Hylaeosaurus armatus
Source: http://spinops.blogspot.com/2012/07/hylaeosaurus-armatus.html
Name: Hylaeosaurus armatus
Name Meaning: Reptile of the Forest
First Described: 1833
Described By: Mantell
Classification: Dinosauria, Ornithischia, Genasauria, Thyreophora, Thyreophoroidea, Eurypoda, Ankylosauria, Nodosauridae, Polacanthinae
Hylaeosaurus is an actually fairly famous dinosaur - or at least, it should be - as it was one of the first dinosaurs to be discovered, and was one of the three dinosaurs Richard Owen based his definition of Dinosauria on. Not as famous as the other two, Megalosaurus and Iguanodon, but that is hardly its fault.
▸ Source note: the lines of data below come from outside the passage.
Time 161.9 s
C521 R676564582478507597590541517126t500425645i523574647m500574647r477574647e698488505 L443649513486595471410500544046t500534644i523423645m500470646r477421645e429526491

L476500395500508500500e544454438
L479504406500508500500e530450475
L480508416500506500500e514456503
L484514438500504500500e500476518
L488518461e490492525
Well, maybe it is - much of its anatomy is unknown. It lived about 136 million years ago, in the Valanginian age of the Early Cretaceous period. It was found in West Sussex, England, and has gone through a variety of interesting reconstructions. Given it was discovered in the early days of dinosaur paleontology, a good portion of its reconstructions are of it looking like a deformed lizard. The fact that it was closer to being a bird than a lizard was not a fact early discoverers were aware of. It would have been about five meters long, and had curved spines at the shoulder. It would have been a Nodosaur, the group of Ankylosaurs that did not have clubs at the ends of their tails, and a fairly basal one at that.